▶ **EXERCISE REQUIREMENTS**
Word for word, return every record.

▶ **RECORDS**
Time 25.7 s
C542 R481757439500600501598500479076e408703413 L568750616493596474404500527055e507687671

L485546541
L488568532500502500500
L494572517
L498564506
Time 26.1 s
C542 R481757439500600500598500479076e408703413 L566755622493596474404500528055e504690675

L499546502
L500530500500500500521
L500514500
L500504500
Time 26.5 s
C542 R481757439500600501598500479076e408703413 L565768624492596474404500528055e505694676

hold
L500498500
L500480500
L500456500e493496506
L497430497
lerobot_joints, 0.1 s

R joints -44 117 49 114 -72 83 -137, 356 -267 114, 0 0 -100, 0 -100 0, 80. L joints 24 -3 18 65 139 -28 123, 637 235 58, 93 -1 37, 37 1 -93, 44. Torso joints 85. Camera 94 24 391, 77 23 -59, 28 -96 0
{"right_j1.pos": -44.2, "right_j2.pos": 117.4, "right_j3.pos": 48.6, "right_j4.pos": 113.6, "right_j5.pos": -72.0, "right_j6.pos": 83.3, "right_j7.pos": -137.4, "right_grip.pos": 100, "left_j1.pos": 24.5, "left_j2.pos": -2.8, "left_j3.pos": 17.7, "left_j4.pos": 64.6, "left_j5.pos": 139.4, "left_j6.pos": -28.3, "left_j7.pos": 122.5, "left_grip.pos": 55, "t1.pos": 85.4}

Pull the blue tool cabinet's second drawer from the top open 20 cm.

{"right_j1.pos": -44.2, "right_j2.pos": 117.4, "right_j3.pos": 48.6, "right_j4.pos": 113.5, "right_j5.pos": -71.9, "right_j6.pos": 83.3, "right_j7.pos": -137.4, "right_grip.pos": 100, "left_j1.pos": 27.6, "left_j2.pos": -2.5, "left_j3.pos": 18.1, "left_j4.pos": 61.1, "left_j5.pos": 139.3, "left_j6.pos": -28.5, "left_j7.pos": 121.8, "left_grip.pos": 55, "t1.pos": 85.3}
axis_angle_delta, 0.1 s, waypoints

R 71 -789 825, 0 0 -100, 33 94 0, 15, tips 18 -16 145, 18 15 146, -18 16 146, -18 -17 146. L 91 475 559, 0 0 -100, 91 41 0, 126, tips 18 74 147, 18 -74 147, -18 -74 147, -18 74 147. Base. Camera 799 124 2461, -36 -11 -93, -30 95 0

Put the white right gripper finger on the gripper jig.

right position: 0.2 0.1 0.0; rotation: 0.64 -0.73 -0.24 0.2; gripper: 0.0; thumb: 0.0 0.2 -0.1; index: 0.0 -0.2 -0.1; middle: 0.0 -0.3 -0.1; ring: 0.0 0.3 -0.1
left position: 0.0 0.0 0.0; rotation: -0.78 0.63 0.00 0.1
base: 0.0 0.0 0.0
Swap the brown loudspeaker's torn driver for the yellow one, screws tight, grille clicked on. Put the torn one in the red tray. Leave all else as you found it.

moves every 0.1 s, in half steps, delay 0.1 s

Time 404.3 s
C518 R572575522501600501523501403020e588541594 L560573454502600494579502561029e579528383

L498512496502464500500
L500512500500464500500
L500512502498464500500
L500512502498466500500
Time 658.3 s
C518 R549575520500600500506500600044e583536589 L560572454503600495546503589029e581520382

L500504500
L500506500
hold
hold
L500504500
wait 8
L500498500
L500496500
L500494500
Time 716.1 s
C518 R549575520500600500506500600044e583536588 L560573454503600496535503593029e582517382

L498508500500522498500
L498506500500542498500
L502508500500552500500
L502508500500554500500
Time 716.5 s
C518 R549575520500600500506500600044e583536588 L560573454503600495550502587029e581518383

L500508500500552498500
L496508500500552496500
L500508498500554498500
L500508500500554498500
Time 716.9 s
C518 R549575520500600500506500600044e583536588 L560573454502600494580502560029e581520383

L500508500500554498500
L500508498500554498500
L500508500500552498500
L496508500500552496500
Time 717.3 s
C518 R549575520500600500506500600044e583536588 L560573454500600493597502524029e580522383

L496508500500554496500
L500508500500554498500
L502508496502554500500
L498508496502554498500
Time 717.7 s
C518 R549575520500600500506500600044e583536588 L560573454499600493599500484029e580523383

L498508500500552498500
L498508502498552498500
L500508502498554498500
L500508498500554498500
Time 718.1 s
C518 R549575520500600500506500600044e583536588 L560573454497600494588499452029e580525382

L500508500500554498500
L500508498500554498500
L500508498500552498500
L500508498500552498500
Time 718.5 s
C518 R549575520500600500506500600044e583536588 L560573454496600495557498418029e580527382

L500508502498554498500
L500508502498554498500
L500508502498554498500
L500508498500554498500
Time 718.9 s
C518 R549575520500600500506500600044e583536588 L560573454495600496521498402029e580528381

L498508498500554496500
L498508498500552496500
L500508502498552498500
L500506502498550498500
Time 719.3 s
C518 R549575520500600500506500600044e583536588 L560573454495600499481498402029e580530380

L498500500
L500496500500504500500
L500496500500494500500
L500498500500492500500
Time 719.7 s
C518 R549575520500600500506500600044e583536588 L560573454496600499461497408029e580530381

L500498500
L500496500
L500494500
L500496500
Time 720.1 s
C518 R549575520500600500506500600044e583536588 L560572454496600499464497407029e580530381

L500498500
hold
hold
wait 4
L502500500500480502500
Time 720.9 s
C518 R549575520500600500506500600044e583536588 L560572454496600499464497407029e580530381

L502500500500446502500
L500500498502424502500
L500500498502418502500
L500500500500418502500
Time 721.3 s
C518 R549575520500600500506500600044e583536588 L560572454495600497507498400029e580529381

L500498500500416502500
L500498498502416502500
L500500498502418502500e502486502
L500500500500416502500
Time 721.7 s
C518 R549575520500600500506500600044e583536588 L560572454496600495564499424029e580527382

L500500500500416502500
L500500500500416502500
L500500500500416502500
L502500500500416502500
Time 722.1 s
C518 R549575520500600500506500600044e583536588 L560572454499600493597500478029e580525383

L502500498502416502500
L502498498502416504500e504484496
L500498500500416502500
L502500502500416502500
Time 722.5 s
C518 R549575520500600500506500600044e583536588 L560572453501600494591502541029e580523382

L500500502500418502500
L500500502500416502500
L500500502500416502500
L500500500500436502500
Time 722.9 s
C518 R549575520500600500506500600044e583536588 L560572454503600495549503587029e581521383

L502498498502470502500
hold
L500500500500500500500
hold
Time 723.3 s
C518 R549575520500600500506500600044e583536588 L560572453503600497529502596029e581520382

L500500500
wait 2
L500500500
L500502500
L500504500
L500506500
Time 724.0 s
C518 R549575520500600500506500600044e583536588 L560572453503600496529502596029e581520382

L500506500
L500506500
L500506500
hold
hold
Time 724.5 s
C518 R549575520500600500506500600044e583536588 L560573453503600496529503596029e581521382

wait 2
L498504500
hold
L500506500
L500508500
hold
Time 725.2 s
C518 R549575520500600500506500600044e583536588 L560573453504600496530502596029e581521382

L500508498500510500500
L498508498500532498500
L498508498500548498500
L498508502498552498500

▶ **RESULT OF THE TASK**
Time 25.7 s
C542 R481757439500600501598500479076e408703413 L568750616493596474404500527055e507687671

L485546541
L488568532500502500500
L494572517
L498564506
Time 26.1 s
C542 R481757439500600500598500479076e408703413 L566755622493596474404500528055e504690675

L499546502
L500530500500500500521
L500514500
L500504500
Time 26.5 s
C542 R481757439500600501598500479076e408703413 L565768624492596474404500528055e505694676

hold
L500498500
L500480500
L500456500e493496506
L497430497
lerobot_joints, 0.1 s

R joints -44 117 49 114 -72 83 -137, 356 -267 114, 0 0 -100, 0 -100 0, 80. L joints 24 -3 18 65 139 -28 123, 637 235 58, 93 -1 37, 37 1 -93, 44. Torso joints 85. Camera 94 24 391, 77 23 -59, 28 -96 0
{"right_j1.pos": -44.2, "right_j2.pos": 117.4, "right_j3.pos": 48.6, "right_j4.pos": 113.6, "right_j5.pos": -72.0, "right_j6.pos": 83.3, "right_j7.pos": -137.4, "right_grip.pos": 100, "left_j1.pos": 24.5, "left_j2.pos": -2.8, "left_j3.pos": 17.7, "left_j4.pos": 64.6, "left_j5.pos": 139.4, "left_j6.pos": -28.3, "left_j7.pos": 122.5, "left_grip.pos": 55, "t1.pos": 85.4}

Pull the blue tool cabinet's second drawer from the top open 20 cm.

{"right_j1.pos": -44.2, "right_j2.pos": 117.4, "right_j3.pos": 48.6, "right_j4.pos": 113.5, "right_j5.pos": -71.9, "right_j6.pos": 83.3, "right_j7.pos": -137.4, "right_grip.pos": 100, "left_j1.pos": 27.6, "left_j2.pos": -2.5, "left_j3.pos": 18.1, "left_j4.pos": 61.1, "left_j5.pos": 139.3, "left_j6.pos": -28.5, "left_j7.pos": 121.8, "left_grip.pos": 55, "t1.pos": 85.3}
axis_angle_delta, 0.1 s, waypoints

R 71 -789 825, 0 0 -100, 33 94 0, 15, tips 18 -16 145, 18 15 146, -18 16 146, -18 -17 146. L 91 475 559, 0 0 -100, 91 41 0, 126, tips 18 74 147, 18 -74 147, -18 -74 147, -18 74 147. Base. Camera 799 124 2461, -36 -11 -93, -30 95 0

Put the white right gripper finger on the gripper jig.

right position: 0.2 0.1 0.0; rotation: 0.64 -0.73 -0.24 0.2; gripper: 0.0; thumb: 0.0 0.2 -0.1; index: 0.0 -0.2 -0.1; middle: 0.0 -0.3 -0.1; ring: 0.0 0.3 -0.1
left position: 0.0 0.0 0.0; rotation: -0.78 0.63 0.00 0.1
base: 0.0 0.0 0.0
Swap the brown loudspeaker's torn driver for the yellow one, screws tight, grille clicked on. Put the torn one in the red tray. Leave all else as you found it.

moves every 0.1 s, in half steps, delay 0.1 s

Time 404.3 s
C518 R572575522501600501523501403020e588541594 L560573454502600494579502561029e579528383

L498512496502464500500
L500512500500464500500
L500512502498464500500
L500512502498466500500
Time 658.3 s
C518 R549575520500600500506500600044e583536589 L560572454503600495546503589029e581520382

L500504500
L500506500
hold
hold
L500504500
wait 8
L500498500
L500496500
L500494500
Time 716.1 s
C518 R549575520500600500506500600044e583536588 L560573454503600496535503593029e582517382

L498508500500522498500
L498506500500542498500
L502508500500552500500
L502508500500554500500
Time 716.5 s
C518 R549575520500600500506500600044e583536588 L560573454503600495550502587029e581518383

L500508500500552498500
L496508500500552496500
L500508498500554498500
L500508500500554498500
Time 716.9 s
C518 R549575520500600500506500600044e583536588 L560573454502600494580502560029e581520383

L500508500500554498500
L500508498500554498500
L500508500500552498500
L496508500500552496500
Time 717.3 s
C518 R549575520500600500506500600044e583536588 L560573454500600493597502524029e580522383

L496508500500554496500
L500508500500554498500
L502508496502554500500
L498508496502554498500
Time 717.7 s
C518 R549575520500600500506500600044e583536588 L560573454499600493599500484029e580523383

L498508500500552498500
L498508502498552498500
L500508502498554498500
L500508498500554498500
Time 718.1 s
C518 R549575520500600500506500600044e583536588 L560573454497600494588499452029e580525382

L500508500500554498500
L500508498500554498500
L500508498500552498500
L500508498500552498500
Time 718.5 s
C518 R549575520500600500506500600044e583536588 L560573454496600495557498418029e580527382

L500508502498554498500
L500508502498554498500
L500508502498554498500
L500508498500554498500
Time 718.9 s
C518 R549575520500600500506500600044e583536588 L560573454495600496521498402029e580528381

L498508498500554496500
L498508498500552496500
L500508502498552498500
L500506502498550498500
Time 719.3 s
C518 R549575520500600500506500600044e583536588 L560573454495600499481498402029e580530380

L498500500
L500496500500504500500
L500496500500494500500
L500498500500492500500
Time 719.7 s
C518 R549575520500600500506500600044e583536588 L560573454496600499461497408029e580530381

L500498500
L500496500
L500494500
L500496500
Time 720.1 s
C518 R549575520500600500506500600044e583536588 L560572454496600499464497407029e580530381

L500498500
hold
hold
wait 4
L502500500500480502500
Time 720.9 s
C518 R549575520500600500506500600044e583536588 L560572454496600499464497407029e580530381

L502500500500446502500
L500500498502424502500
L500500498502418502500
L500500500500418502500
Time 721.3 s
C518 R549575520500600500506500600044e583536588 L560572454495600497507498400029e580529381

L500498500500416502500
L500498498502416502500
L500500498502418502500e502486502
L500500500500416502500
Time 721.7 s
C518 R549575520500600500506500600044e583536588 L560572454496600495564499424029e580527382

L500500500500416502500
L500500500500416502500
L500500500500416502500
L502500500500416502500
Time 722.1 s
C518 R549575520500600500506500600044e583536588 L560572454499600493597500478029e580525383

L502500498502416502500
L502498498502416504500e504484496
L500498500500416502500
L502500502500416502500
Time 722.5 s
C518 R549575520500600500506500600044e583536588 L560572453501600494591502541029e580523382

L500500502500418502500
L500500502500416502500
L500500502500416502500
L500500500500436502500
Time 722.9 s
C518 R549575520500600500506500600044e583536588 L560572454503600495549503587029e581521383

L502498498502470502500
hold
L500500500500500500500
hold
Time 723.3 s
C518 R549575520500600500506500600044e583536588 L560572453503600497529502596029e581520382

L500500500
wait 2
L500500500
L500502500
L500504500
L500506500
Time 724.0 s
C518 R549575520500600500506500600044e583536588 L560572453503600496529502596029e581520382

L500506500
L500506500
L500506500
hold
hold
Time 724.5 s
C518 R549575520500600500506500600044e583536588 L560573453503600496529503596029e581521382

wait 2
L498504500
hold
L500506500
L500508500
hold
Time 725.2 s
C518 R549575520500600500506500600044e583536588 L560573453504600496530502596029e581521382

L500508498500510500500
L498508498500532498500
L498508498500548498500
L498508502498552498500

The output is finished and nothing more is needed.